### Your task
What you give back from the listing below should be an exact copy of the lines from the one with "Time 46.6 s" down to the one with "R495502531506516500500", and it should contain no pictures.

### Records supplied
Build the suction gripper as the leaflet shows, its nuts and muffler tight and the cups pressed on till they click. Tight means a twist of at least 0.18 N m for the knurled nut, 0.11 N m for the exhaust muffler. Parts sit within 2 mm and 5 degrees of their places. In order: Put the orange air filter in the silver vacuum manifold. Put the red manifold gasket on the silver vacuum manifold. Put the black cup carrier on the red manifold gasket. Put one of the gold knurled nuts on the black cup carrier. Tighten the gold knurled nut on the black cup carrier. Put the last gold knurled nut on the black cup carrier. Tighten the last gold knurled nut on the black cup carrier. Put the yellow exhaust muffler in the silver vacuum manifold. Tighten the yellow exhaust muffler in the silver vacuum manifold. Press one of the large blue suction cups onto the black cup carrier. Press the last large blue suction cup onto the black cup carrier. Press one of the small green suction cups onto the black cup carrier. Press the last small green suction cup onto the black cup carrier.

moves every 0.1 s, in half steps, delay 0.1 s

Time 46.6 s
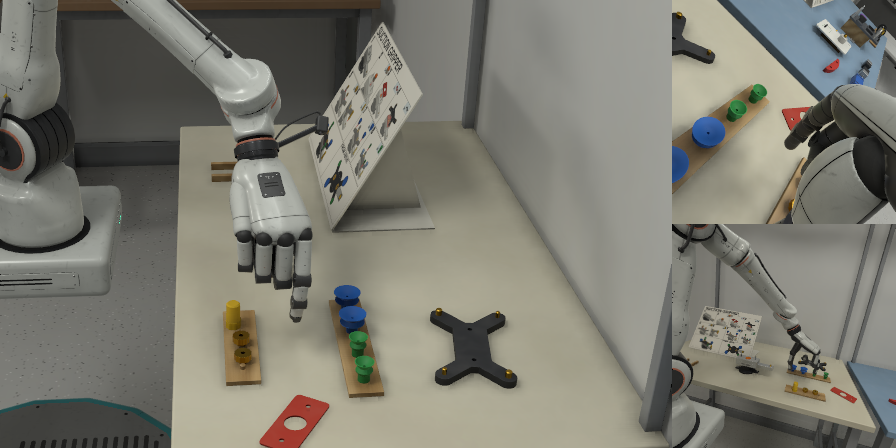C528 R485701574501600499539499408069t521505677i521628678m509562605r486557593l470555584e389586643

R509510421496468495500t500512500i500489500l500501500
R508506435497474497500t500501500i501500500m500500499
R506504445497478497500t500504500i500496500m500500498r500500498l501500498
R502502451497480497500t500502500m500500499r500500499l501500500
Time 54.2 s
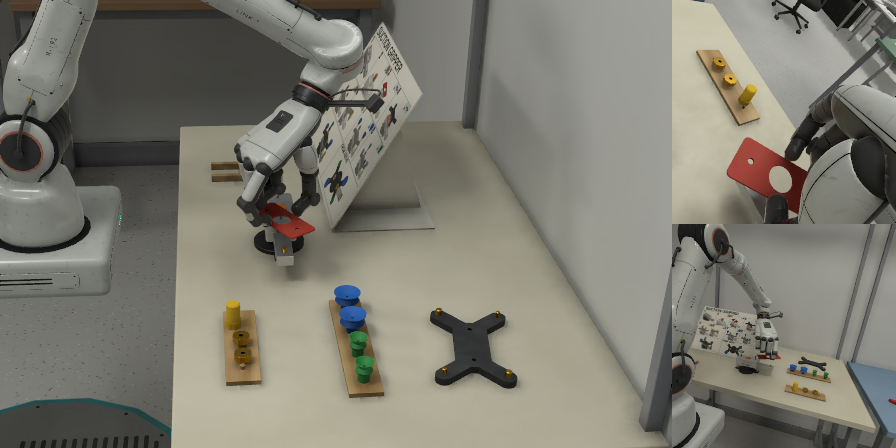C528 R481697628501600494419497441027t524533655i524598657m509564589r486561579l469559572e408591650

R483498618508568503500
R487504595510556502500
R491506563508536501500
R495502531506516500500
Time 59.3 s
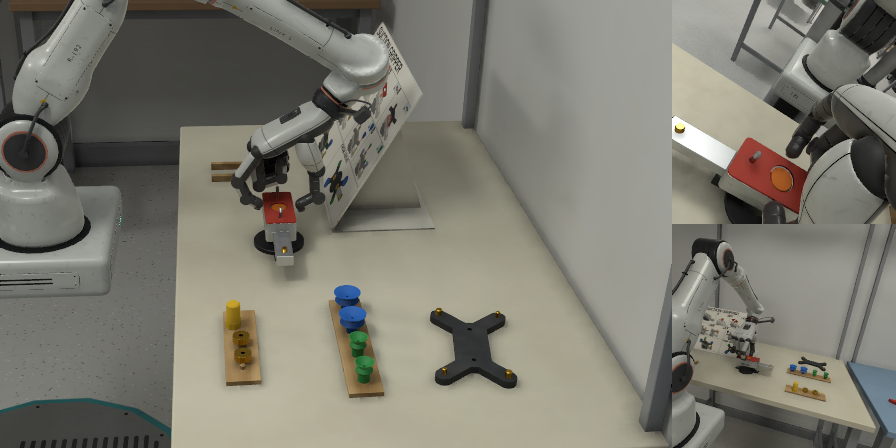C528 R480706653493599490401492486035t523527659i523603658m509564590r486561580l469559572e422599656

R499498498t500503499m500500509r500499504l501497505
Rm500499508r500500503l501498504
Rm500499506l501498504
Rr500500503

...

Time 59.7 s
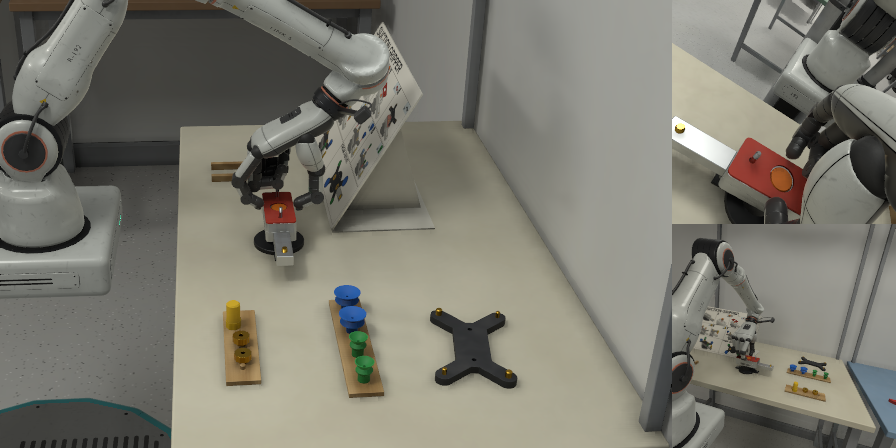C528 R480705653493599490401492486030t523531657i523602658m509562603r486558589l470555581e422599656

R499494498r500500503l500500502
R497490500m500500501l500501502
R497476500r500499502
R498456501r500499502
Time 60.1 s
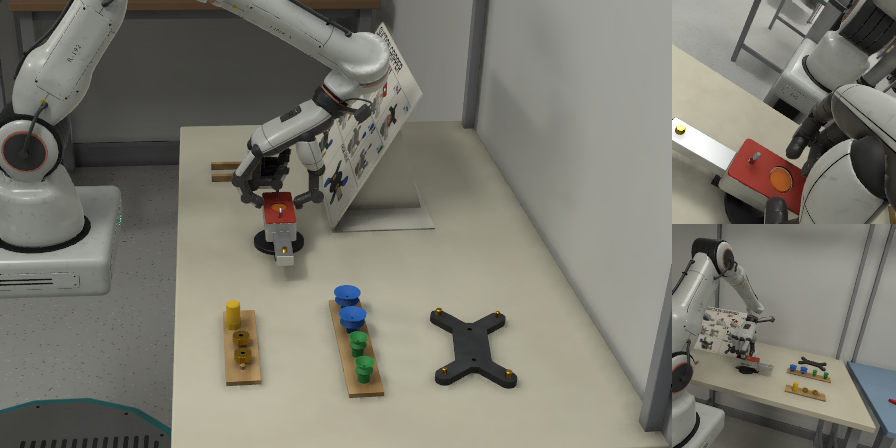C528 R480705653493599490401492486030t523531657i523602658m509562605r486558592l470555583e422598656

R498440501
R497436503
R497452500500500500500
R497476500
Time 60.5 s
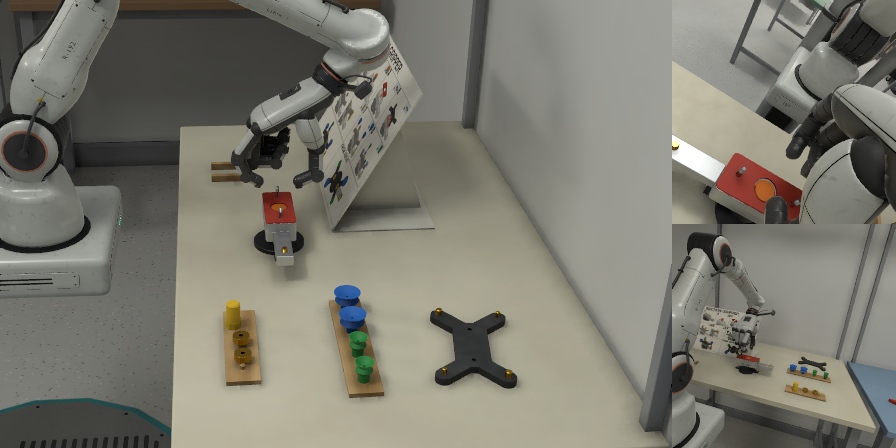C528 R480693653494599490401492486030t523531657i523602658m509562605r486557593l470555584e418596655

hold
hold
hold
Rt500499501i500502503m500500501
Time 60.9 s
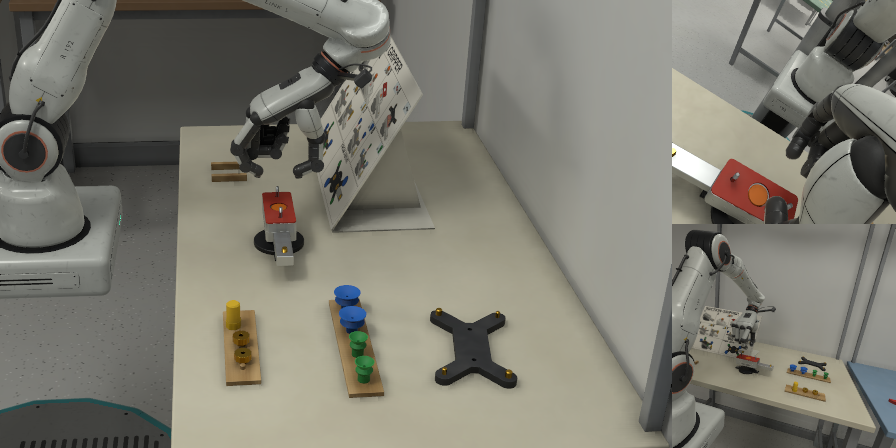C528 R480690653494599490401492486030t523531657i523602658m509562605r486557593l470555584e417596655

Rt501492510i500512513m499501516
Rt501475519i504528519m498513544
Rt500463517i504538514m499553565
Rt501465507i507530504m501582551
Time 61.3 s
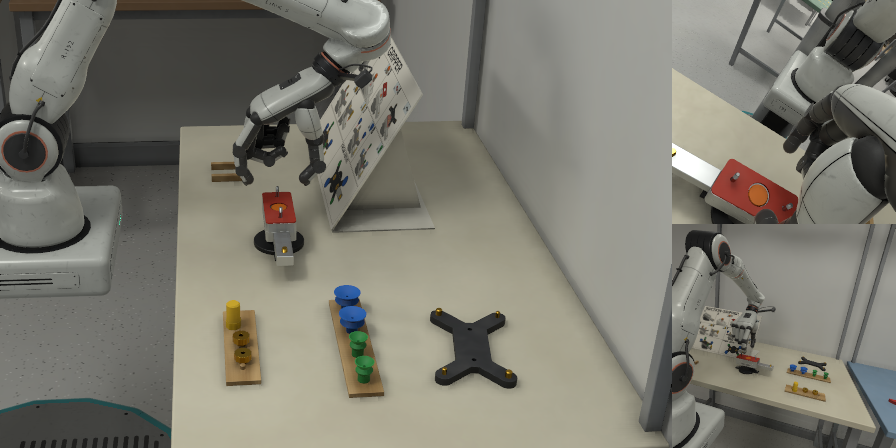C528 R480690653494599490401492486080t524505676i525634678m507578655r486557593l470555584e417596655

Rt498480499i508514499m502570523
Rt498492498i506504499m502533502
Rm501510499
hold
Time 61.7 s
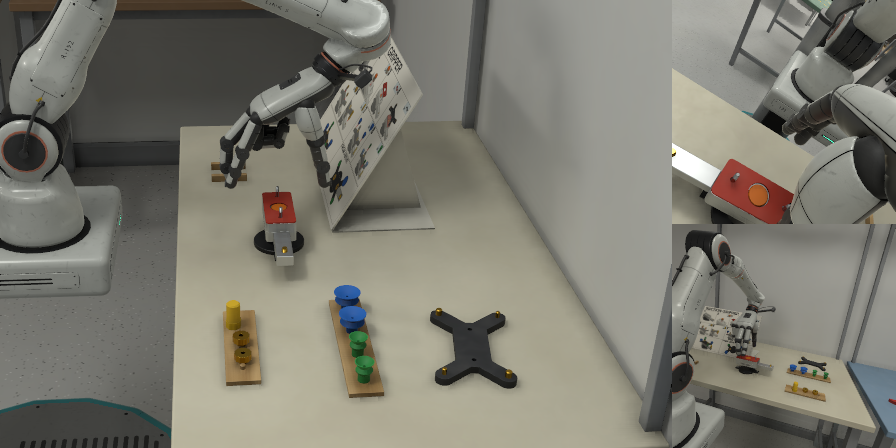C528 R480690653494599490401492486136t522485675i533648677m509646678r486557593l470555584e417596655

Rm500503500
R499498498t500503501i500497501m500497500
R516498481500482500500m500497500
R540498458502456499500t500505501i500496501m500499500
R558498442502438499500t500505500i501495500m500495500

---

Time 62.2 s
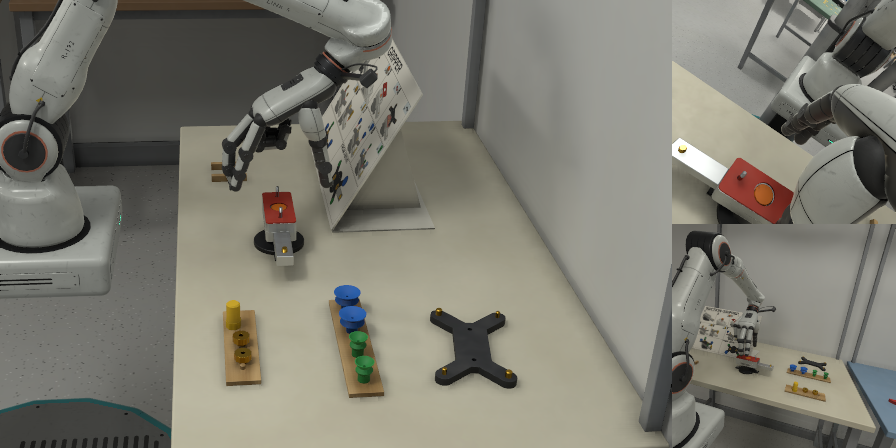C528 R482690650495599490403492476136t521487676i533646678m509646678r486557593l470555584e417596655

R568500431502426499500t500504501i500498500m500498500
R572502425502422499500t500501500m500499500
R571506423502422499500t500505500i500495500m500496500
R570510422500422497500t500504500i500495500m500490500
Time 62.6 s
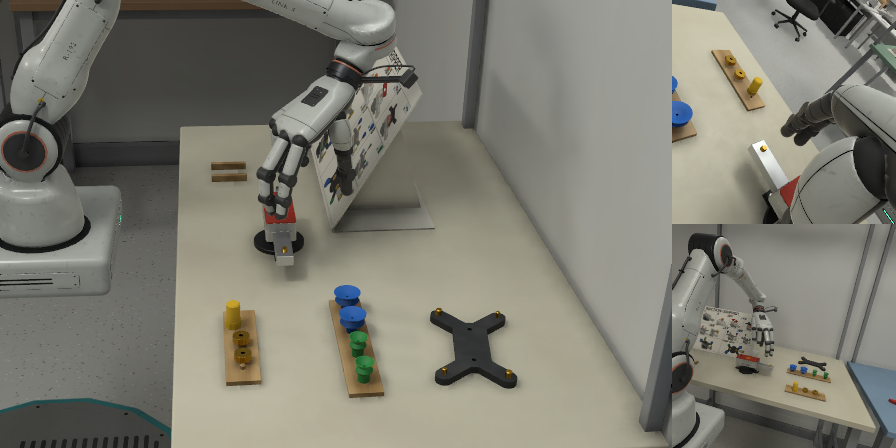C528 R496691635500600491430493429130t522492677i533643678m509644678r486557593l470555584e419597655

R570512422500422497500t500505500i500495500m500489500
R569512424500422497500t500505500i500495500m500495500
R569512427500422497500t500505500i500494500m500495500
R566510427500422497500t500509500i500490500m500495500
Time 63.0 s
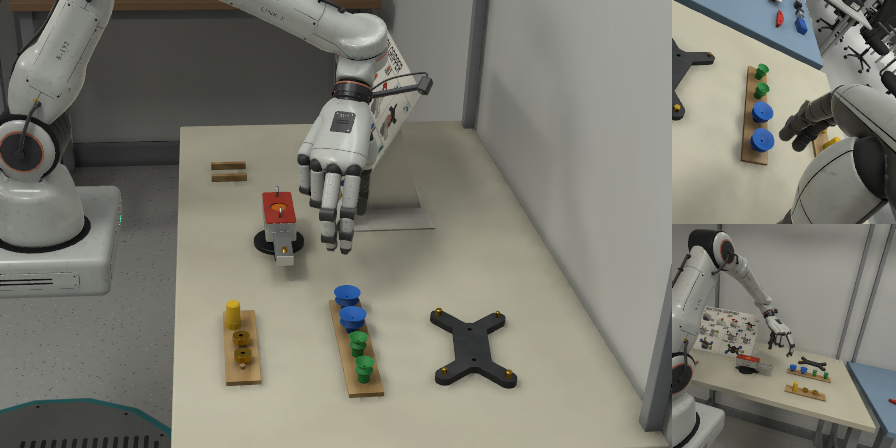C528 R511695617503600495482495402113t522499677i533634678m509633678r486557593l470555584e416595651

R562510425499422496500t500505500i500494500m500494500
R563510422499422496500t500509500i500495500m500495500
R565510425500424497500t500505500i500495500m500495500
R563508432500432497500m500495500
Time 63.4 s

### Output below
Time 46.6 s
C528 R485701574501600499539499408069t521505677i521628678m509562605r486557593l470555584e389586643

R509510421496468495500t500512500i500489500l500501500
R508506435497474497500t500501500i501500500m500500499
R506504445497478497500t500504500i500496500m500500498r500500498l501500498
R502502451497480497500t500502500m500500499r500500499l501500500
Time 54.2 s
C528 R481697628501600494419497441027t524533655i524598657m509564589r486561579l469559572e408591650

R483498618508568503500
R487504595510556502500
R491506563508536501500
R495502531506516500500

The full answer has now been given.